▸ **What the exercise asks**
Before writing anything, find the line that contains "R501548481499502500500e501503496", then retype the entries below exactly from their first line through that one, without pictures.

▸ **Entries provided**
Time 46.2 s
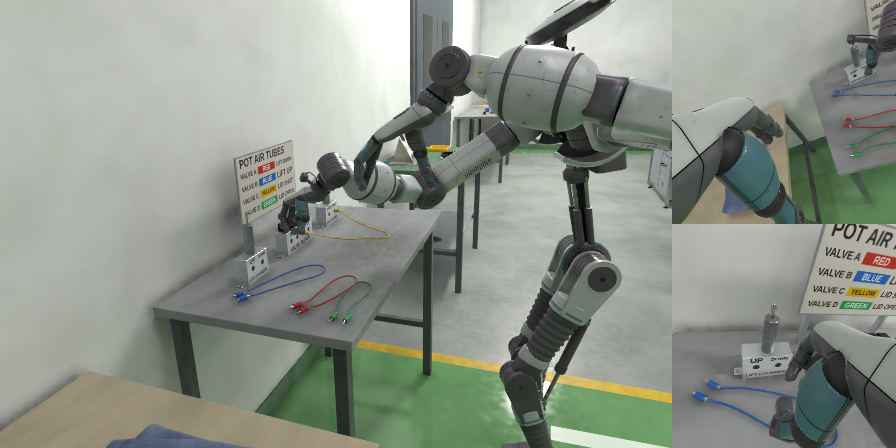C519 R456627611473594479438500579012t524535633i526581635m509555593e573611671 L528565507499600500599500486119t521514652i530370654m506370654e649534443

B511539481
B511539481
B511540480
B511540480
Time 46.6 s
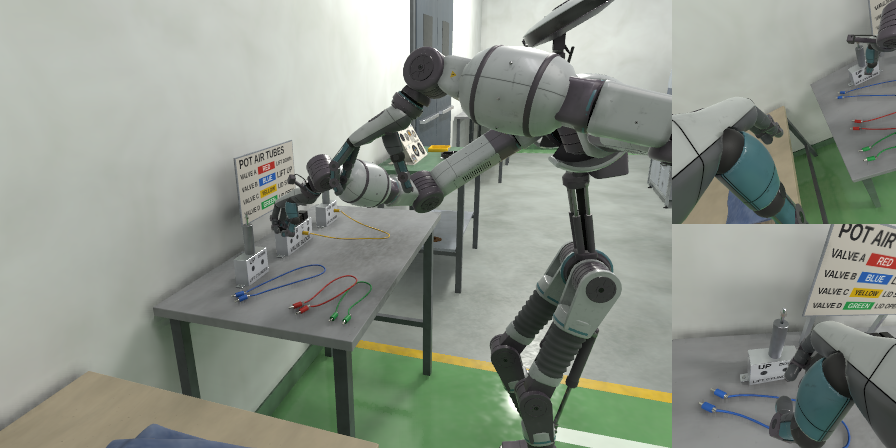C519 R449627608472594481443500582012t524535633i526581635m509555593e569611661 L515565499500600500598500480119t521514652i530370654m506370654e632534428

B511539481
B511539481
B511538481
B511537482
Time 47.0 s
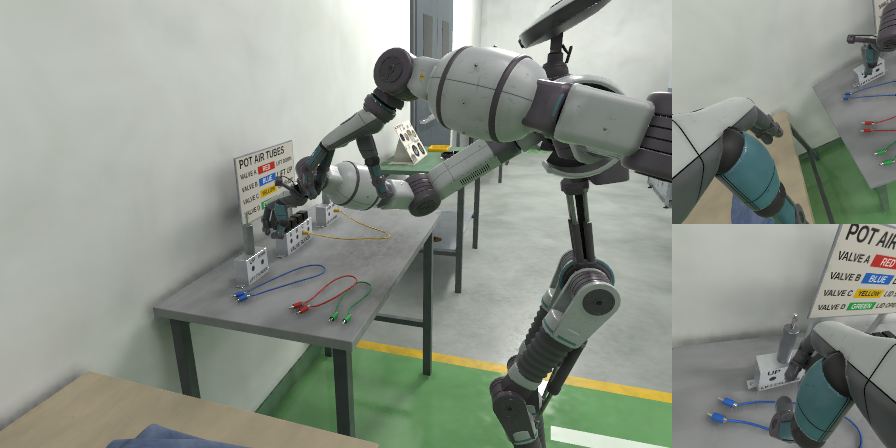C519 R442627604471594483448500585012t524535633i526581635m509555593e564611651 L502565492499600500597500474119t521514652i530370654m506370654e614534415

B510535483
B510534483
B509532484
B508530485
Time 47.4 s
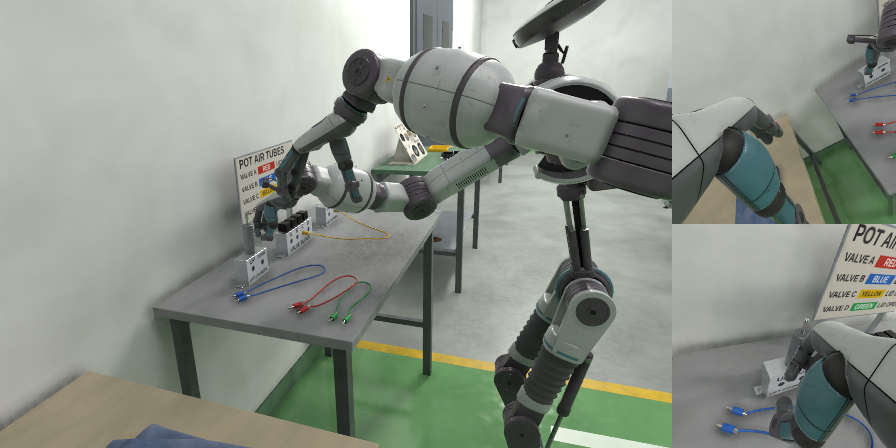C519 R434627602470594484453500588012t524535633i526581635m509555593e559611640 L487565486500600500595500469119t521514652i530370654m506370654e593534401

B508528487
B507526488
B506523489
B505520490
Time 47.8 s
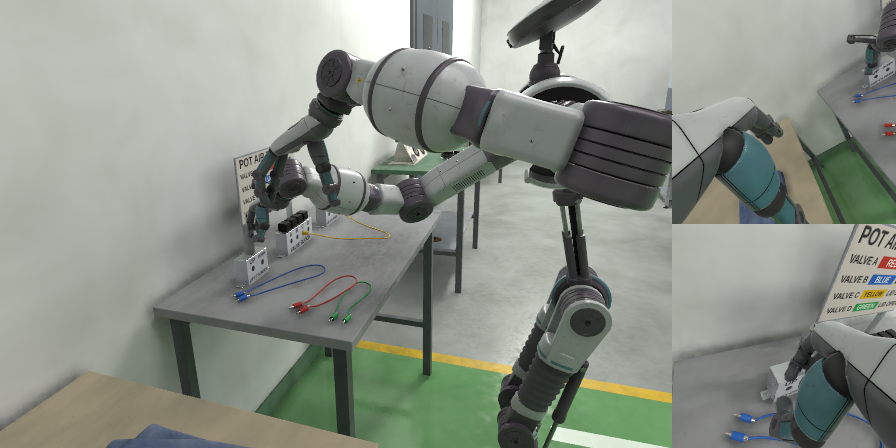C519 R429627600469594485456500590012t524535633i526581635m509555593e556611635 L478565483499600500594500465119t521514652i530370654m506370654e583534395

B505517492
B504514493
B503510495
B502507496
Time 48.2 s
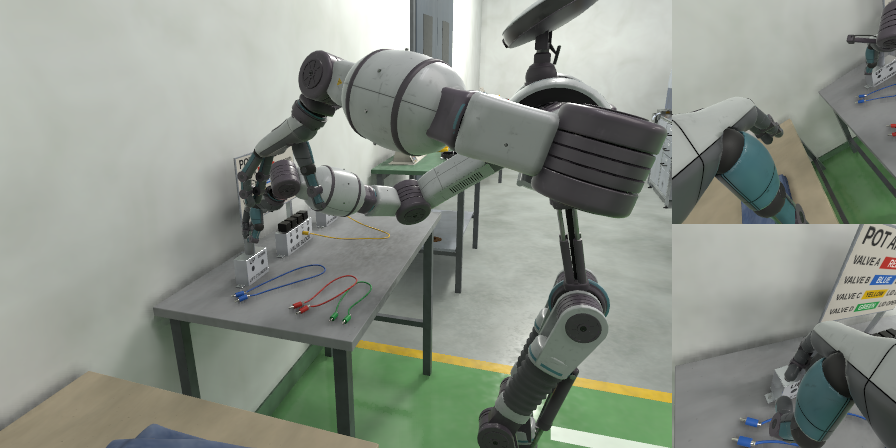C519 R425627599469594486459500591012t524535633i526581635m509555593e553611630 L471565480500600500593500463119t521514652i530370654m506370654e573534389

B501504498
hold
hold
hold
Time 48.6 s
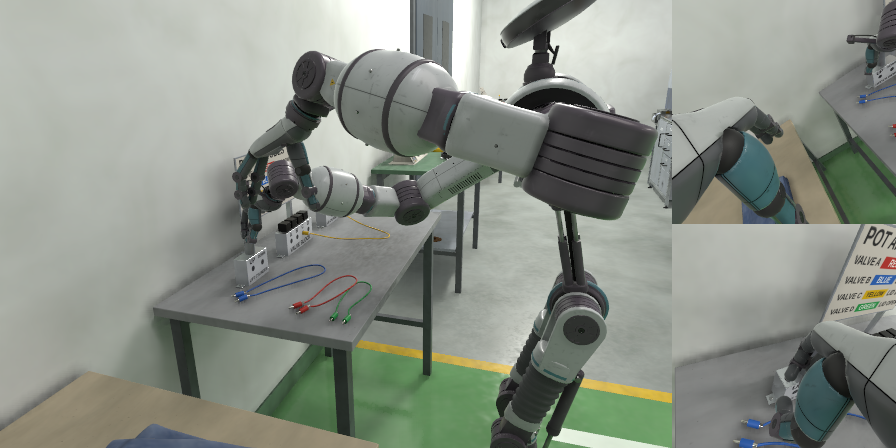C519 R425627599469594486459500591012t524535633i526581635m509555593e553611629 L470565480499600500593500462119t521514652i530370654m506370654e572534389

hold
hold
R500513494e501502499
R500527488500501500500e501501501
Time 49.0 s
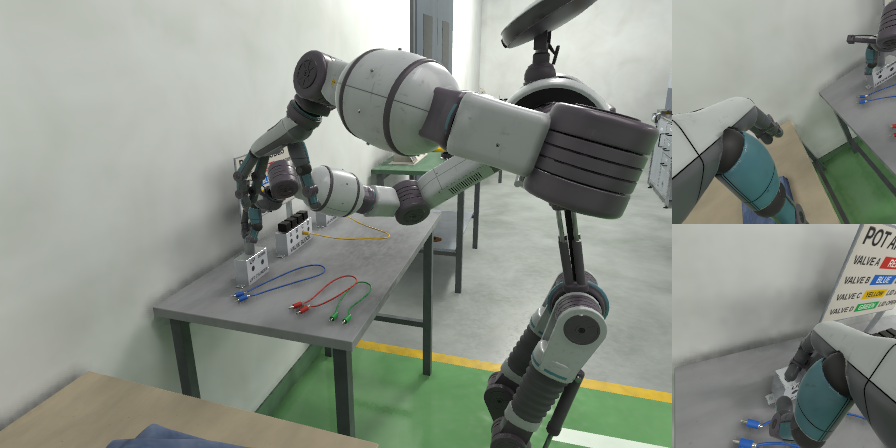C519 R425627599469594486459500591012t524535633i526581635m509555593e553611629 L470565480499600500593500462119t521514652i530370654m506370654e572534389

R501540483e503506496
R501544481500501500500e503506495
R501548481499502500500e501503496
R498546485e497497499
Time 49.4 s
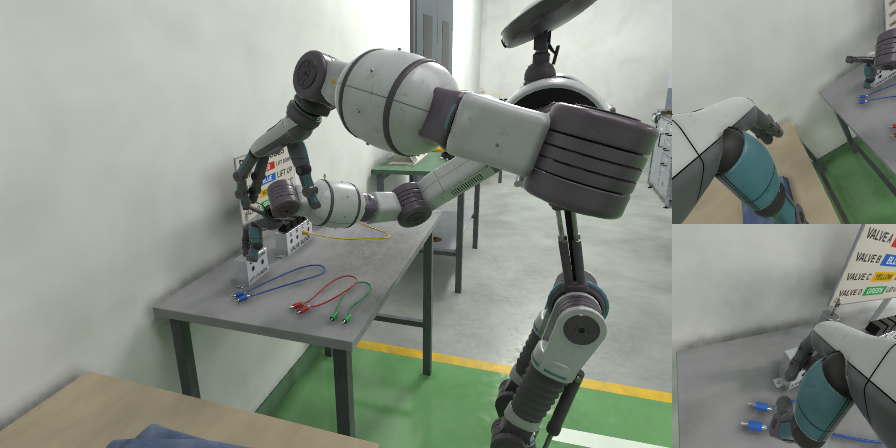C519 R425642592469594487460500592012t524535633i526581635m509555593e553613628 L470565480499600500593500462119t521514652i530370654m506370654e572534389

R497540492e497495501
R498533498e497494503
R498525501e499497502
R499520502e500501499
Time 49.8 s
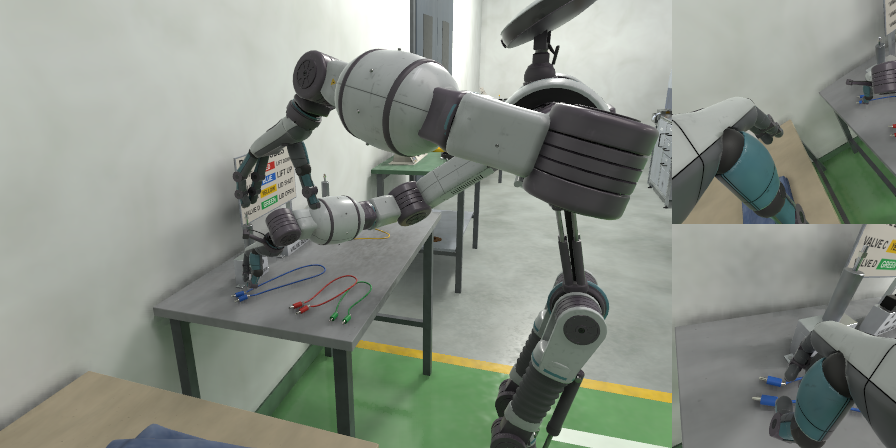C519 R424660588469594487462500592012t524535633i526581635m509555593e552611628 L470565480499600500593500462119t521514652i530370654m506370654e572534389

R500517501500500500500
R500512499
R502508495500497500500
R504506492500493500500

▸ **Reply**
Time 46.2 s
C519 R456627611473594479438500579012t524535633i526581635m509555593e573611671 L528565507499600500599500486119t521514652i530370654m506370654e649534443

B511539481
B511539481
B511540480
B511540480
Time 46.6 s
C519 R449627608472594481443500582012t524535633i526581635m509555593e569611661 L515565499500600500598500480119t521514652i530370654m506370654e632534428

B511539481
B511539481
B511538481
B511537482
Time 47.0 s
C519 R442627604471594483448500585012t524535633i526581635m509555593e564611651 L502565492499600500597500474119t521514652i530370654m506370654e614534415

B510535483
B510534483
B509532484
B508530485
Time 47.4 s
C519 R434627602470594484453500588012t524535633i526581635m509555593e559611640 L487565486500600500595500469119t521514652i530370654m506370654e593534401

B508528487
B507526488
B506523489
B505520490
Time 47.8 s
C519 R429627600469594485456500590012t524535633i526581635m509555593e556611635 L478565483499600500594500465119t521514652i530370654m506370654e583534395

B505517492
B504514493
B503510495
B502507496
Time 48.2 s
C519 R425627599469594486459500591012t524535633i526581635m509555593e553611630 L471565480500600500593500463119t521514652i530370654m506370654e573534389

B501504498
hold
hold
hold
Time 48.6 s
C519 R425627599469594486459500591012t524535633i526581635m509555593e553611629 L470565480499600500593500462119t521514652i530370654m506370654e572534389

hold
hold
R500513494e501502499
R500527488500501500500e501501501
Time 49.0 s
C519 R425627599469594486459500591012t524535633i526581635m509555593e553611629 L470565480499600500593500462119t521514652i530370654m506370654e572534389

R501540483e503506496
R501544481500501500500e503506495
R501548481499502500500e501503496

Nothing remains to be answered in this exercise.